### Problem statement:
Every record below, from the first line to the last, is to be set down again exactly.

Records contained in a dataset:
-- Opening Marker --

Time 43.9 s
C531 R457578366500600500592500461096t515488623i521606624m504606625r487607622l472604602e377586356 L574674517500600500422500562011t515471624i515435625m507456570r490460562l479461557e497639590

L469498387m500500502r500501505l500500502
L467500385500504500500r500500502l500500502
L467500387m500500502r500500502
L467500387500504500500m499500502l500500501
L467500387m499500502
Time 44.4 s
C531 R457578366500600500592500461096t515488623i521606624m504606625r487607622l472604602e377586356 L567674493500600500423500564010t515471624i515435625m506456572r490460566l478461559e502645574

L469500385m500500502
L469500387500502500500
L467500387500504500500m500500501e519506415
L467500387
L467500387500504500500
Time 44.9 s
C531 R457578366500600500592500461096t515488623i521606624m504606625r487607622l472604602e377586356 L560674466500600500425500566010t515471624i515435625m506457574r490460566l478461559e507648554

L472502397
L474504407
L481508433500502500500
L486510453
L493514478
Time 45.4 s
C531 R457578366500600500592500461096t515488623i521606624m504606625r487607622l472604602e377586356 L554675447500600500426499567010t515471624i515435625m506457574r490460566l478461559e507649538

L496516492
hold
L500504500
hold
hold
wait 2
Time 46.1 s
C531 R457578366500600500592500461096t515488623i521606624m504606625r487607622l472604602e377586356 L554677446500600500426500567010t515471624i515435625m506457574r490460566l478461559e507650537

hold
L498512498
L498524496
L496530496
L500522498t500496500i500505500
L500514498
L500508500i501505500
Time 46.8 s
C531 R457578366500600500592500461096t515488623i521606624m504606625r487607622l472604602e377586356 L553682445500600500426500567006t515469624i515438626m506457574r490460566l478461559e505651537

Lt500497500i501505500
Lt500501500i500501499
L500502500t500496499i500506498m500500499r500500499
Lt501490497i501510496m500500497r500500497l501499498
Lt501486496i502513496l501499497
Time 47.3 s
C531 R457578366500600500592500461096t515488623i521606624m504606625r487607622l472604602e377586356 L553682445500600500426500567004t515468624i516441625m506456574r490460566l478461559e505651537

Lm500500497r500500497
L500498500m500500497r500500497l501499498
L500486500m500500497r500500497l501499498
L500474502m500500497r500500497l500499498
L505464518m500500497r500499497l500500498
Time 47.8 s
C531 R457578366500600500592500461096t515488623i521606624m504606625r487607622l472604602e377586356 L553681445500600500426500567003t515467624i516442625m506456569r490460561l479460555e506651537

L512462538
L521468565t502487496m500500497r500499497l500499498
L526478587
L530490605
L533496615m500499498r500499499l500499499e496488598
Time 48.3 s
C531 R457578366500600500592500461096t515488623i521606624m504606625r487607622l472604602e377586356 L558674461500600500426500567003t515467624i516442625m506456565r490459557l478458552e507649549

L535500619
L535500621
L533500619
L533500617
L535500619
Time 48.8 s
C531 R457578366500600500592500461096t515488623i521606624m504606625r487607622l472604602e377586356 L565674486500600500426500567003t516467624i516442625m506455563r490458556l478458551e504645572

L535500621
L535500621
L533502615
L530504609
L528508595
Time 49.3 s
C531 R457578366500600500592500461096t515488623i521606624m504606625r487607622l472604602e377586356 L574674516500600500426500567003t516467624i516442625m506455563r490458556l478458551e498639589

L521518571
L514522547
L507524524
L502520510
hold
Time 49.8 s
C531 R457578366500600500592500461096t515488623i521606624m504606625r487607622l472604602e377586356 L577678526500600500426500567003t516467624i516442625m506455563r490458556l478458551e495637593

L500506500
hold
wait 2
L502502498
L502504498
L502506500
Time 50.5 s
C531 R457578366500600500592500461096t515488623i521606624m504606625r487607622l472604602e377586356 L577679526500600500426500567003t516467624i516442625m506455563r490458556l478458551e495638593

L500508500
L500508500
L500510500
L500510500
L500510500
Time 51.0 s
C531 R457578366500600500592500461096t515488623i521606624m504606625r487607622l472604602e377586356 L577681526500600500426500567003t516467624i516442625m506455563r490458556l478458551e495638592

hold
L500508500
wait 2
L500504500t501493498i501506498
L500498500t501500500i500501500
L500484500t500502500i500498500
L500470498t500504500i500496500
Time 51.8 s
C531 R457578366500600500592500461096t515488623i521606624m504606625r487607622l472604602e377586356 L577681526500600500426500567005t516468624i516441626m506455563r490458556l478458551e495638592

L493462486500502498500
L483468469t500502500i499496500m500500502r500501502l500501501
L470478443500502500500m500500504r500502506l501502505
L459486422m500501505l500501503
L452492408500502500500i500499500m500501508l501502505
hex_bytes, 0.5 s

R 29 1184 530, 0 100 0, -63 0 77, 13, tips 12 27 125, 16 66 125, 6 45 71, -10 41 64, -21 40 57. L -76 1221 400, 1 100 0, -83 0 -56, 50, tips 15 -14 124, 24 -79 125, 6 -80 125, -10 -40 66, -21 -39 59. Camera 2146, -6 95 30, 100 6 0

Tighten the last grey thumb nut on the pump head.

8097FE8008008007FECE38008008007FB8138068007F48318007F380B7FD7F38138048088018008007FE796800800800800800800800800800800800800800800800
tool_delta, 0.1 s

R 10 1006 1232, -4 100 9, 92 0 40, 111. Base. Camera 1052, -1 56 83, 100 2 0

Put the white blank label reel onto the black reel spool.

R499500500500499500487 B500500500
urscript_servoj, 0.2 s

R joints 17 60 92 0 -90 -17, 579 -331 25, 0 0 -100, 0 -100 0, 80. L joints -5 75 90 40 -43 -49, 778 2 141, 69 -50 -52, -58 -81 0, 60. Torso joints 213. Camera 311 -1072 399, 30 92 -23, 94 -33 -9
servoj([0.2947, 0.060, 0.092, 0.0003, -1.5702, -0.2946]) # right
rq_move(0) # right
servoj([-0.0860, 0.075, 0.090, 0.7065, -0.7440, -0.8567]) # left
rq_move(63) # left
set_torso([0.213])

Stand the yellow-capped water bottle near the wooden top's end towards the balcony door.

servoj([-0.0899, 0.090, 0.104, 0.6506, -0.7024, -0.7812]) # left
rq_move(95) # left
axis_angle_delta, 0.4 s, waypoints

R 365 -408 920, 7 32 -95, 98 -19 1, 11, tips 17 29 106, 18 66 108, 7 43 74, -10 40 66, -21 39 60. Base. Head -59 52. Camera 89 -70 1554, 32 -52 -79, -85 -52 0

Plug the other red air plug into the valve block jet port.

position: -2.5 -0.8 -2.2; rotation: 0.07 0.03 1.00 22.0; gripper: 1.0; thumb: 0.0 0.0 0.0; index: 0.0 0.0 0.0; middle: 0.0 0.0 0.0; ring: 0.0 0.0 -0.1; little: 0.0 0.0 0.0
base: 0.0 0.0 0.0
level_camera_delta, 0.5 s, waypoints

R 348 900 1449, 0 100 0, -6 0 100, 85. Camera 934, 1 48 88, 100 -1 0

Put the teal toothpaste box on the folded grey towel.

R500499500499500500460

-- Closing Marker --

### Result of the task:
Time 43.9 s
C531 R457578366500600500592500461096t515488623i521606624m504606625r487607622l472604602e377586356 L574674517500600500422500562011t515471624i515435625m507456570r490460562l479461557e497639590

L469498387m500500502r500501505l500500502
L467500385500504500500r500500502l500500502
L467500387m500500502r500500502
L467500387500504500500m499500502l500500501
L467500387m499500502
Time 44.4 s
C531 R457578366500600500592500461096t515488623i521606624m504606625r487607622l472604602e377586356 L567674493500600500423500564010t515471624i515435625m506456572r490460566l478461559e502645574

L469500385m500500502
L469500387500502500500
L467500387500504500500m500500501e519506415
L467500387
L467500387500504500500
Time 44.9 s
C531 R457578366500600500592500461096t515488623i521606624m504606625r487607622l472604602e377586356 L560674466500600500425500566010t515471624i515435625m506457574r490460566l478461559e507648554

L472502397
L474504407
L481508433500502500500
L486510453
L493514478
Time 45.4 s
C531 R457578366500600500592500461096t515488623i521606624m504606625r487607622l472604602e377586356 L554675447500600500426499567010t515471624i515435625m506457574r490460566l478461559e507649538

L496516492
hold
L500504500
hold
hold
wait 2
Time 46.1 s
C531 R457578366500600500592500461096t515488623i521606624m504606625r487607622l472604602e377586356 L554677446500600500426500567010t515471624i515435625m506457574r490460566l478461559e507650537

hold
L498512498
L498524496
L496530496
L500522498t500496500i500505500
L500514498
L500508500i501505500
Time 46.8 s
C531 R457578366500600500592500461096t515488623i521606624m504606625r487607622l472604602e377586356 L553682445500600500426500567006t515469624i515438626m506457574r490460566l478461559e505651537

Lt500497500i501505500
Lt500501500i500501499
L500502500t500496499i500506498m500500499r500500499
Lt501490497i501510496m500500497r500500497l501499498
Lt501486496i502513496l501499497
Time 47.3 s
C531 R457578366500600500592500461096t515488623i521606624m504606625r487607622l472604602e377586356 L553682445500600500426500567004t515468624i516441625m506456574r490460566l478461559e505651537

Lm500500497r500500497
L500498500m500500497r500500497l501499498
L500486500m500500497r500500497l501499498
L500474502m500500497r500500497l500499498
L505464518m500500497r500499497l500500498
Time 47.8 s
C531 R457578366500600500592500461096t515488623i521606624m504606625r487607622l472604602e377586356 L553681445500600500426500567003t515467624i516442625m506456569r490460561l479460555e506651537

L512462538
L521468565t502487496m500500497r500499497l500499498
L526478587
L530490605
L533496615m500499498r500499499l500499499e496488598
Time 48.3 s
C531 R457578366500600500592500461096t515488623i521606624m504606625r487607622l472604602e377586356 L558674461500600500426500567003t515467624i516442625m506456565r490459557l478458552e507649549

L535500619
L535500621
L533500619
L533500617
L535500619
Time 48.8 s
C531 R457578366500600500592500461096t515488623i521606624m504606625r487607622l472604602e377586356 L565674486500600500426500567003t516467624i516442625m506455563r490458556l478458551e504645572

L535500621
L535500621
L533502615
L530504609
L528508595
Time 49.3 s
C531 R457578366500600500592500461096t515488623i521606624m504606625r487607622l472604602e377586356 L574674516500600500426500567003t516467624i516442625m506455563r490458556l478458551e498639589

L521518571
L514522547
L507524524
L502520510
hold
Time 49.8 s
C531 R457578366500600500592500461096t515488623i521606624m504606625r487607622l472604602e377586356 L577678526500600500426500567003t516467624i516442625m506455563r490458556l478458551e495637593

L500506500
hold
wait 2
L502502498
L502504498
L502506500
Time 50.5 s
C531 R457578366500600500592500461096t515488623i521606624m504606625r487607622l472604602e377586356 L577679526500600500426500567003t516467624i516442625m506455563r490458556l478458551e495638593

L500508500
L500508500
L500510500
L500510500
L500510500
Time 51.0 s
C531 R457578366500600500592500461096t515488623i521606624m504606625r487607622l472604602e377586356 L577681526500600500426500567003t516467624i516442625m506455563r490458556l478458551e495638592

hold
L500508500
wait 2
L500504500t501493498i501506498
L500498500t501500500i500501500
L500484500t500502500i500498500
L500470498t500504500i500496500
Time 51.8 s
C531 R457578366500600500592500461096t515488623i521606624m504606625r487607622l472604602e377586356 L577681526500600500426500567005t516468624i516441626m506455563r490458556l478458551e495638592

L493462486500502498500
L483468469t500502500i499496500m500500502r500501502l500501501
L470478443500502500500m500500504r500502506l501502505
L459486422m500501505l500501503
L452492408500502500500i500499500m500501508l501502505
hex_bytes, 0.5 s

R 29 1184 530, 0 100 0, -63 0 77, 13, tips 12 27 125, 16 66 125, 6 45 71, -10 41 64, -21 40 57. L -76 1221 400, 1 100 0, -83 0 -56, 50, tips 15 -14 124, 24 -79 125, 6 -80 125, -10 -40 66, -21 -39 59. Camera 2146, -6 95 30, 100 6 0

Tighten the last grey thumb nut on the pump head.

8097FE8008008007FECE38008008007FB8138068007F48318007F380B7FD7F38138048088018008007FE796800800800800800800800800800800800800800800800
tool_delta, 0.1 s

R 10 1006 1232, -4 100 9, 92 0 40, 111. Base. Camera 1052, -1 56 83, 100 2 0

Put the white blank label reel onto the black reel spool.

R499500500500499500487 B500500500
urscript_servoj, 0.2 s

R joints 17 60 92 0 -90 -17, 579 -331 25, 0 0 -100, 0 -100 0, 80. L joints -5 75 90 40 -43 -49, 778 2 141, 69 -50 -52, -58 -81 0, 60. Torso joints 213. Camera 311 -1072 399, 30 92 -23, 94 -33 -9
servoj([0.2947, 0.060, 0.092, 0.0003, -1.5702, -0.2946]) # right
rq_move(0) # right
servoj([-0.0860, 0.075, 0.090, 0.7065, -0.7440, -0.8567]) # left
rq_move(63) # left
set_torso([0.213])

Stand the yellow-capped water bottle near the wooden top's end towards the balcony door.

servoj([-0.0899, 0.090, 0.104, 0.6506, -0.7024, -0.7812]) # left
rq_move(95) # left
axis_angle_delta, 0.4 s, waypoints

R 365 -408 920, 7 32 -95, 98 -19 1, 11, tips 17 29 106, 18 66 108, 7 43 74, -10 40 66, -21 39 60. Base. Head -59 52. Camera 89 -70 1554, 32 -52 -79, -85 -52 0

Plug the other red air plug into the valve block jet port.

position: -2.5 -0.8 -2.2; rotation: 0.07 0.03 1.00 22.0; gripper: 1.0; thumb: 0.0 0.0 0.0; index: 0.0 0.0 0.0; middle: 0.0 0.0 0.0; ring: 0.0 0.0 -0.1; little: 0.0 0.0 0.0
base: 0.0 0.0 0.0
level_camera_delta, 0.5 s, waypoints

R 348 900 1449, 0 100 0, -6 0 100, 85. Camera 934, 1 48 88, 100 -1 0

Put the teal toothpaste box on the folded grey towel.

R500499500499500500460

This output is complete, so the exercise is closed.